An innovative IT platform developed at Guy’s and St Thomas’ can identify high risk diabetes patients who are on a waiting list, enabling them to be prioritised for urgent care and contributing to a reduction in health inequalities.

Details of the pilot project, which is funded by Guy’s and St Thomas’ Charity, were published in a new paper in Diabetes Research and Clinical Practice and show how the platform can flag “hidden risk” patients, whose condition is deteriorating, when clinicians may be unaware.

It prioritises them to get the treatment they need to stabilise their condition. Results from the project showed that of more than 4,000 people on a waiting list for diabetes appointments at Guy’s and St Thomas’, 549 (13.6%) of them were at risk of their health worsening.
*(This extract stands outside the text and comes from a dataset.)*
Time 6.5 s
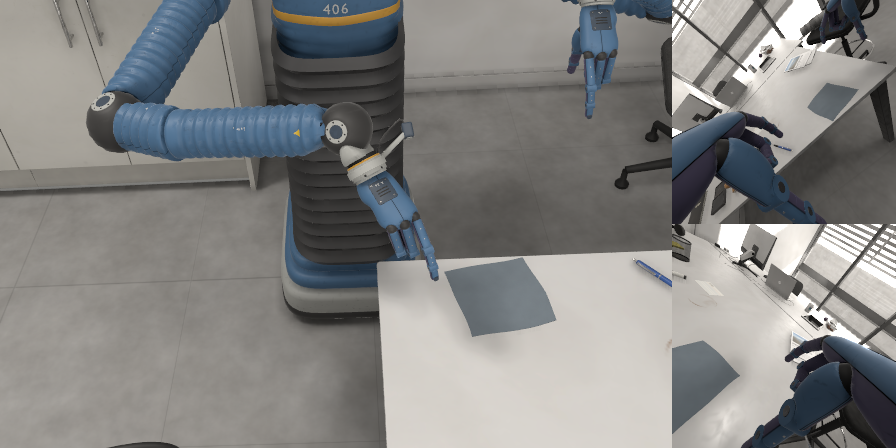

Of the 101 highest risk patients the tool prioritised to be seen earlier than scheduled, 40 received treatments that reduced their risk and prevented their condition getting worse.

The proof-of-concept study also found that a disproportionate number of patients highlighted as high-risk were from minority backgrounds and lived in areas of social deprivation.

Diabetes patient George Brown, 71, has had the disease for 48 years and used to check his blood sugar levels by doing regular finger-prick tests. Under the pilot project, he was flagged as of higher risk and given a digital sensor to use.

It connects to a phone app, which regularly monitors his levels and flags any potential issues in real-time to him and also to his clinicians.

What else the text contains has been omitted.